When Bart Layton was deciding which of John James Audubon’s paintings to showcase in his new film American Animals, about the half-baked, real-life 2004 heist by four college sophomores in Kentucky trying to steal an original four-volume folio of Birds of America, he knew some people in his audience might not be well-versed in the history of ornithological illustration. So, the British director went with the one he considered “iconic”: the American Flamingo. “People who are not familiar with Audubon will see that and say, ‘Oh, right, it's that guy,’ ” Layton explains.
Throughout the first half of the film, the poised flamingo, one of the 435 bird species that make up Birds of America, plays a starring role. It’s the image we see when quiet art student Spencer Reinhard (played by Barry Keoghan) first sets eyes on the glass-encased tome during a freshman-orientation tour of Transylvania University’s rare books room, while the librarian (Ann Dowd) explains that the volumes are worth millions. As he, his childhood friend Warren Lipka (Evan Peters), and two other friends sketch out how they’ll gain access to the collections room and snatch the books in broad daylight, the flamingo painting resurfaces in their hyper-idealized fantasy. And when a reluctant Reinhard is on the verge of backing out, the night before the crime is set to go down, it’s an eerie vision of a ghost-like flamingo standing in a suburban street that gets him back in the game.
But in the scene in which the would-be robbers finally arrive at the library, the book is open not to the flamingo, but to Audubon’s illustration of a pair of Peregrine Falcons tearing a duck apart. It’s a violent image to anchor how the zany caper—the foursome even gave each other color-coded names, Reservoir Dogs-style—was in reality a brutal act: The scheme hinged on Lipka tasering and tying up the librarian in charge of the collection. “That’s [the moment when] decent, supposedly well-educated young men become animals,” Layton says.
The contents of Birds of America, which Audubon painted after setting off from his Kentucky home in the 1820s, were always incidental to the crime; to Reinhard and Lipka, the book was just something valuable that could be taken. But Layton says that as he researched Audubon’s life and viewed the folios in preparation for the film, he began to see a deeper connection. “It wasn't until I got into it that I realized the symbolism of the artwork—and of Audubon himself,” Layton says. The question that drives the narrative is the same one that the public and the young men’s families were asking back when the crime was committed: What would possess four set-up-for-success college kids to attempt a scheme so clearly disastrous? More than a decade later, the film offers an answer, in part through interstitial documentary-style interviews with the actual perpetrators. Essentially, it concludes, it was 21st-century middle-class ennui—a drive to do something remarkable, something big.
“We're living in a culture where being average is no longer acceptable. There’s an increasing pressure to leave a mark on the world,” Layton says. Reinhard, in particular, “kind of wanted to be Audubon.” “He wanted to find his artistic purpose,” the director says. “But instead of going off into the wild and finding out what he's made of, he chose this very ill-advised misadventure.” In the end, the culprits dropped the 50-pound Birds of America volumes in the stairwell as they fled, and only got away from the library with a first edition of Darwin’s On the Origin of Species and some Audubon pencil sketches. They were caught a couple months later.
Related: Want your own Audubon art? Download our free, high-resolution Birds of America prints here.

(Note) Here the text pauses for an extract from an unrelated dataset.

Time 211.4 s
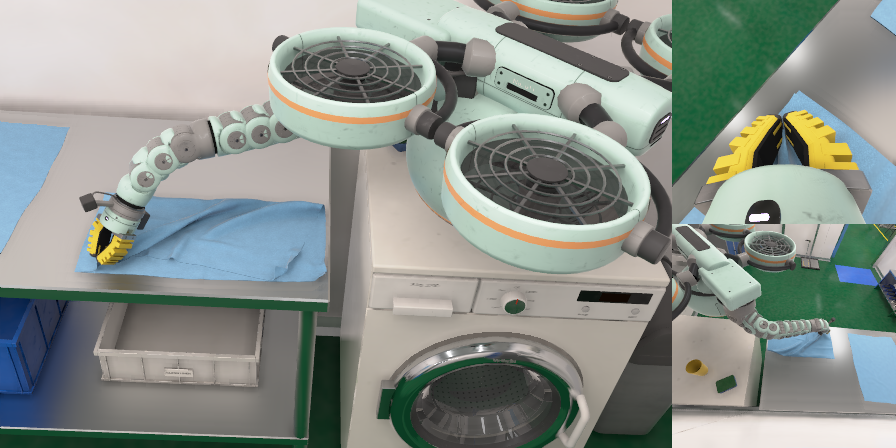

After spending seven years behind bars, Reinhard himself sees a certain affinity with Audubon, albeit in a different way. As the film’s coda notes, he’s now a working artist and often paints birds. Reinhard, who lives in Colombia with his wife and young daughter, tells Audubon that he first began to take an interest in birds in prison, when he started to notice the different sparrows in the yard. After he was released, it became a full-blown hobby. He began incorporating herons and other species into his artwork, some of which is inspired by Audubon, whose story Reinhard has taken a deep interest in since the heist.
When Audubon set out into the wilderness, he was at a low point in life: His business had failed and he had been thrown in jail for his debts. “This mission to go out and paint all the birds in North America was his last chance to kind of salvage his life,” Reinhard says—a feeling he now understands, as he tries to pay tribute in a healthy way. “Maybe my relationship to Audubon,” he adds, “is trying to make up for whatever pain I caused with that crime."
American Animals is now playing in limited theaters.